Beginning in the 1970s, newly created schools like Meier's Central Park East in Harlem sparked a revolution on the margins of mainstream public education in America. They resurrected, too, a century-long tug-of-war with traditional, standardized schooling.[1]

Where it came from

The first wave of progressive schools in America extends back to the late 19th and early 20th centuries. John Dewey (1859–1952) is often considered the founder of American progressive education, championing democratic learning environments and hands-on, experiential curricula. He no doubt would have agreed with the famous Plutarch quote: "Education is not the filling of a pail, but the lighting of a fire."

Yet Dewey was far from alone. Francis Parker, called the “father of progressive education” before Dewey, pioneered child-centered instruction in the late 1800s. Maria Montessori and Rudolf Steiner shaped alternatives to conventional pedagogy from Italy and Germany. And Paulo Freire’s Pedagogy of the Oppressed (1968) introduced critical, dialogic frameworks that resonated deeply with social justice–minded American educators.

By the 1960s, the Civil Rights Movement and countercultural currents fueled renewed interest in schools as sites of social transformation. Grassroots “freedom schools” emerged in the South, while an experimental “free school movement" appeared in multiple regions. Though many were short-lived, they provided the seeds for a new generation of public-school innovators.

A new wave: the 1970s

The 1970s marked a dynamic period for rethinking American public schools. Disillusionment with rigid, bureaucratic curricula and a desire for more human-scale institutions led pioneering educators to create small, alternate schools within - or adjacent to - traditional public systems. While decidedly not mainstream, these alternatives gained traction.
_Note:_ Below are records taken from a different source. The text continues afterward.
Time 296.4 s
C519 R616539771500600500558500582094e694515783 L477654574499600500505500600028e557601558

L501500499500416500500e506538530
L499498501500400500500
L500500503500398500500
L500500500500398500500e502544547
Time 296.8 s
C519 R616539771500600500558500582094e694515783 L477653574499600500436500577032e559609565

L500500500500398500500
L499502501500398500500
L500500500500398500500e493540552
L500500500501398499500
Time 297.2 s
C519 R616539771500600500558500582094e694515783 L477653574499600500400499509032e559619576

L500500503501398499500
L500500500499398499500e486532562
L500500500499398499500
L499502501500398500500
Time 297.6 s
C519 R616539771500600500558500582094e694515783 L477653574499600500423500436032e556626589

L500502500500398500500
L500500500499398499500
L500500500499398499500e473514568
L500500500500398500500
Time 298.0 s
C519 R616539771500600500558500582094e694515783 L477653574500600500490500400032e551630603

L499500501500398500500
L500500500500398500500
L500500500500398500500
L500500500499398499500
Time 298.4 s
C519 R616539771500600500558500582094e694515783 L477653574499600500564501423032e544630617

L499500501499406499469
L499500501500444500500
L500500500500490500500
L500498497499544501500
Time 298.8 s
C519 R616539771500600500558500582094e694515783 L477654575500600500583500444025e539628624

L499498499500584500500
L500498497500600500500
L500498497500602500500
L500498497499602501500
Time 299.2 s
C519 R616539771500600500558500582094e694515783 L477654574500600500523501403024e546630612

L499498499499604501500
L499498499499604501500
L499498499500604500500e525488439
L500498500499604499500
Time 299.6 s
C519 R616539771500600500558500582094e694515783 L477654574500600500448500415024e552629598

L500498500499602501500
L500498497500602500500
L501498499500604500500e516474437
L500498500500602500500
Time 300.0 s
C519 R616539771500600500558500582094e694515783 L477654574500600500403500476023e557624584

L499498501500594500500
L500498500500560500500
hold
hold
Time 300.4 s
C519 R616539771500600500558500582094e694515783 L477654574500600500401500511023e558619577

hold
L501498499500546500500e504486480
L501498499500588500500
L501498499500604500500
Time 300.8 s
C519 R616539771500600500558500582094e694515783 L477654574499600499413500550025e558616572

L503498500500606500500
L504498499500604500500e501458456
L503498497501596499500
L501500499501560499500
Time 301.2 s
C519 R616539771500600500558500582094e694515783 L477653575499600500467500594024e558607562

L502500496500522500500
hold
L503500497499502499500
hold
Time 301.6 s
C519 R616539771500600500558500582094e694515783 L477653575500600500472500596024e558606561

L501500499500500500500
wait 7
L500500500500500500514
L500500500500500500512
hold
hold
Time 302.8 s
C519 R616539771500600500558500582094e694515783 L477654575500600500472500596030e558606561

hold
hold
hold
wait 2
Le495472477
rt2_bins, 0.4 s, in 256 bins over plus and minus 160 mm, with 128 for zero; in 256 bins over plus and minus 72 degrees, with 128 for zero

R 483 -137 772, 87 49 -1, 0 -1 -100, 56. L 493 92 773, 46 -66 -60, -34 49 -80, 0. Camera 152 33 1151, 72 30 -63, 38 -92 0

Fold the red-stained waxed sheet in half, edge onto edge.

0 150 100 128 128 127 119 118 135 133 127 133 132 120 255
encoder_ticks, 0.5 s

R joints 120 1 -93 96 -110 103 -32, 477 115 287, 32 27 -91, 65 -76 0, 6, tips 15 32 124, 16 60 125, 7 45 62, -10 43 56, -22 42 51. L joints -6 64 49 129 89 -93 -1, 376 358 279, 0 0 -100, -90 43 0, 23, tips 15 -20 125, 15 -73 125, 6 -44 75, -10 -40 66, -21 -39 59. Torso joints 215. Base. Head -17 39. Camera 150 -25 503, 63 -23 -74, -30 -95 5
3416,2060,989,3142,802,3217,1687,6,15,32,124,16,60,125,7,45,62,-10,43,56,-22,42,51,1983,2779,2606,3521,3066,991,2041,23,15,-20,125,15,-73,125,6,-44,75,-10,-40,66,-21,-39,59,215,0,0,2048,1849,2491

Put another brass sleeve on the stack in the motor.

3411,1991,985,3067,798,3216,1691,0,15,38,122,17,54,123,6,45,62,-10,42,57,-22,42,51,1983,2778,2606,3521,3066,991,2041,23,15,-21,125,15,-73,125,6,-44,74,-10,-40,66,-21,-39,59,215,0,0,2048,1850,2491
A 1981 article in the New York Times noted:

"When 150 students abandoned their classes in Philadelphia public high schools in 1969 to study their communities and use the city as their classroom, few thought that such an alternative to traditional public education would last. But Parkway Program - as this school without walls was named - survived and it has now become a model for other urban school systems. And, more importantly, it is now a national symbol for those who advocated options in public education. Now, 12 years later, alternative public schools have increased from but a dozen to an estimated 10,000 across the country, many of them in 80 percent of the nation's larger school systems. They include schools without walls, magnet schools, street academies, specialized career schools and the newest phenomenon, schools that stress 'basic'' skills.'"[2]

Few cities equalled Houston, Texas in its embrace of alternative schools - in this case, as part of an effort to increase integration. Beginning in 1972, public schools in Houston evolved into 65 elementary magnet schools and specialized high schools in the performing and visual arts, engineering and health professions with an operating budget of $14.5 million.[3]

These locally driven, often teacher-led, reforms formed the nucleus of a larger movement. The National Diffusion Network (1974-1995) was the first federally sponsored effort to identify and spread innovative education programs to America’s schools.

The schools that emerged: common beliefs

The estimated thousands of schools that emerged in these years (save, perhaps, magnet schools)[4] shared a set of core commitments, even when they looked very different from one another.

Small, community-centered schools. Progressive reformers believed that large, impersonal schools undermined meaningful relationships. Small schools - often enrolling a few hundred students - could promote close teacher-student connections, create individualized programs, and involve families in meaningful collaboration.

Democratic and student-centered learning. Building on Dewey’s vision, these schools emphasized shared governance. Teachers, students, and parents partnered in decisions about curriculum, daily operations, and assessment - through weekly community meetings, student committees, and teacher autonomy over what happened in the classroom.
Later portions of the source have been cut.